Probabilistic Shaping for the Optical Phase Conjugation Channel

Probabilistic constellation shaping is studied and developed for optical phase conjugation (OPC)-based nonlinearity compensation of Kerr nonlinearities in optical fiber links. The mid-link OPC scenario is considered for dispersion compensated systems. It is demonstrated in simulations and experimentally that transmission strategies optimal for classical additive white Gaussian noise (AWGN) channels can be sub-optimal for these systems without nonlinearity compensation. On the contrary, when nonlinearity compensation is applied with mid-link OPC, the channel noise is demonstrated to be Gaussian and AWGN-like transmission strategies thus remain effective. A channel-agnostic probability mass function (PMF) optimization algorithm is proposed for the input constellation in order to further improve the shaping gains in both scenarios.

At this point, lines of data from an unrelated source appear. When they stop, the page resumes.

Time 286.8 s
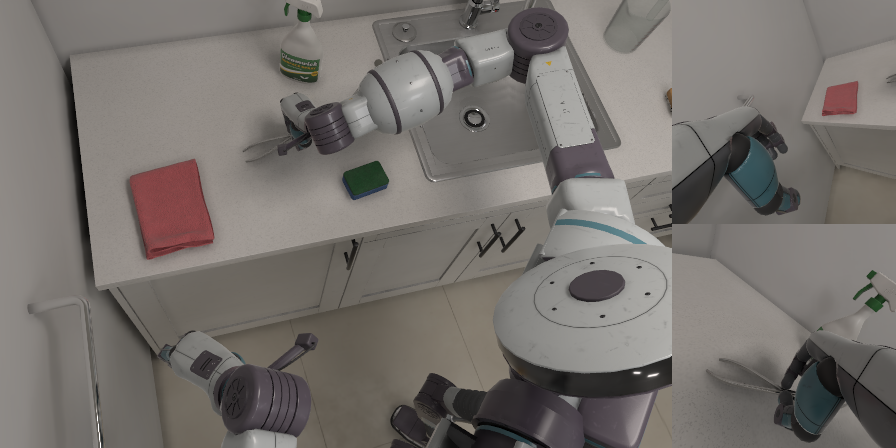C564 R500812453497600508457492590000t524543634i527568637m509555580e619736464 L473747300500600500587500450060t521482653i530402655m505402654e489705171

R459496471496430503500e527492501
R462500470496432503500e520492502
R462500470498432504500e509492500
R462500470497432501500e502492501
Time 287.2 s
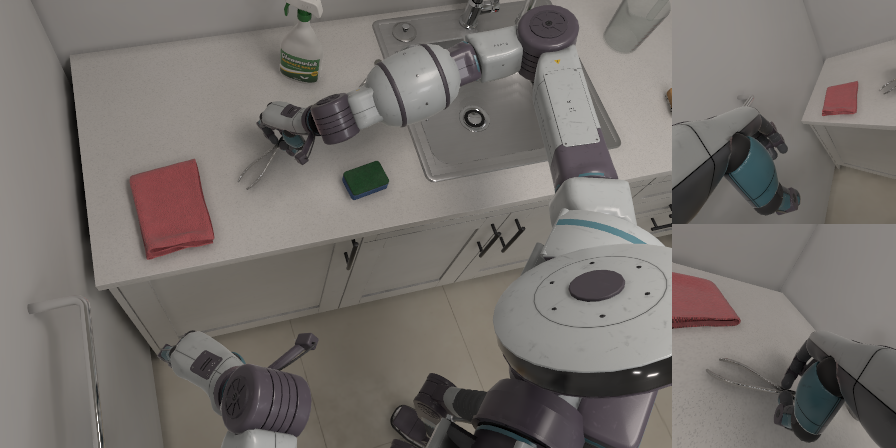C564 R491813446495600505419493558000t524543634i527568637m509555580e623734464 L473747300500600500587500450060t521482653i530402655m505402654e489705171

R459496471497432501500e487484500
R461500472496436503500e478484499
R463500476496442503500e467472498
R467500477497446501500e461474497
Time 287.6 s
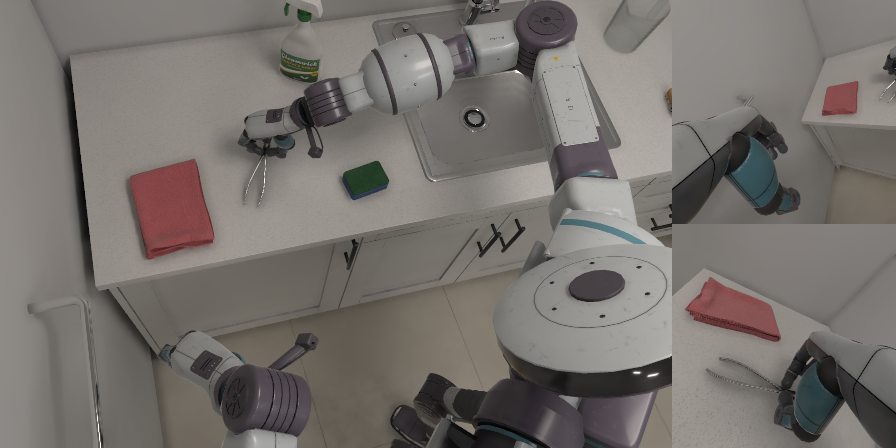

Operating arbitrary PMFs on arbitrary channels is enabled by a channel-agnostic digital signal processing (DSP) chain. After ≈2000 km of transmission, mid-link OPC is demonstrated to provide ≈1 dB of gain in effective SNR, which translates to ≈0.4 bits/QAM symbol of gain in achievable information rate. The gain is then increased by an extra 0.2 bits/QAM symbol by applying probabilistic shaping.